The stimulating effect of SMT in the treatment of injuries increases when switching from an alternating mode of influence (1) to a straightened mode (II mode). Activate muscle blood flow and trophic effects on muscles, improve microcirculation muscle tissue and its oxygenation. Currents of PM and PP or PP and PP are applied sequentially to the affected muscles with a modulation depth of 50-75% and a decreasing or increasing modulation frequency, daily; course of treatment is 8-12 procedures.

Transcutaneous electrical nerve stimulation. Rhythmic influence pulse current, duration (0.1 - 0.2 ms) and frequency (20-400 pulses/s) of which are comparable with the duration and frequency nerve impulses in?-fibers, leads to an increase in the afferent flow in them with an increase in adaptive-trophic sympathetic influences. This enhances reparative processes in the tissues of the joint, and muscle fibrillation under the influence of pulsed current activates blood supply processes and helps resolve functional disorders, increasing the range of motion in the joint. Active electrode placed on the motor points of the corresponding nerve trunks, the second - above the belly of the muscle; a transverse technique is possible. It is effective in maintaining pain, since along with myostimulating and trophic it gives an analgesic effect. The duration of the procedure is 20-30 minutes with a frequency of 10-40 pulses/s [close to the frequency optimum of autonomic (p-) fibers], also adjusting the pulse duration of 20-50 μs, daily; course of treatment is 8-14 procedures.

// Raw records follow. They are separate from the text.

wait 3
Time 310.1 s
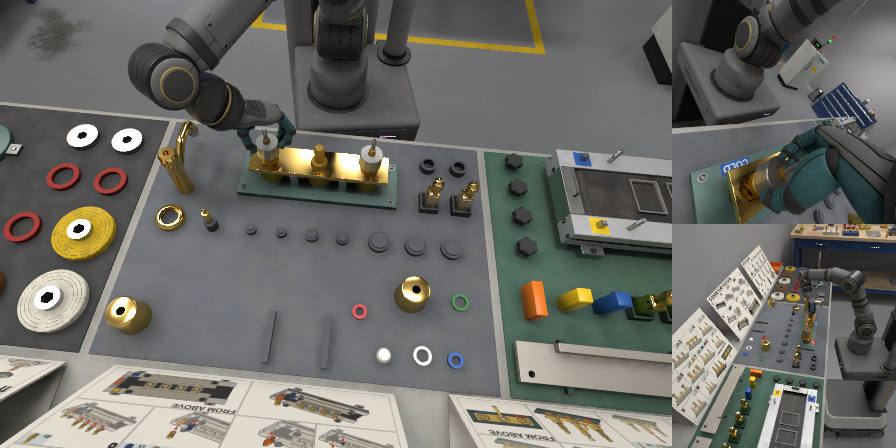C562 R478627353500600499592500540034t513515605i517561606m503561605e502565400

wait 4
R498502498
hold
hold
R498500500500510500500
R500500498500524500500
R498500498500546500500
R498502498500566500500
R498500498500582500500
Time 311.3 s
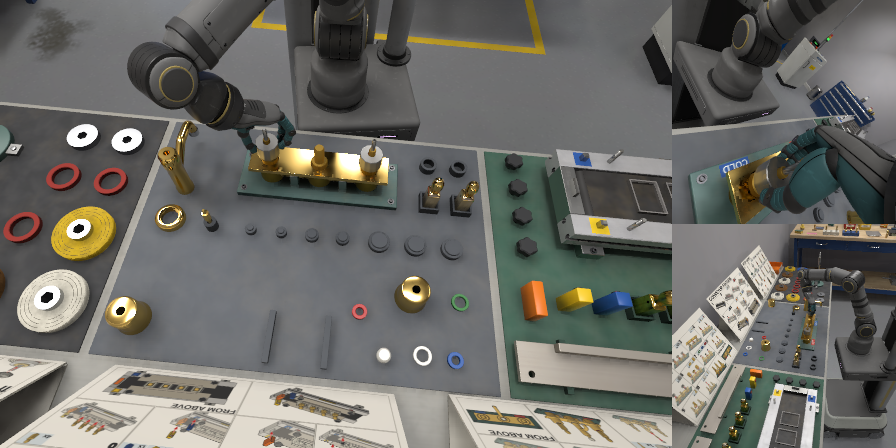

Underwater shower massage normalizes muscle tone and strengthens them contractile function, activates local blood and lymph flow. This allows you to increase the range of motion in the joints. Carry out after removing the plaster cast with water at a temperature of 36-38 ° C, for 5 - 10 minutes, daily; course of treatment is 10-12 procedures.

Physioprophylaxis is associated with preventing the formation of joint contractures, muscle atrophy, long terms restoration of functions, which is what the above-described methods of treating the main syndromes (except pain) are aimed at.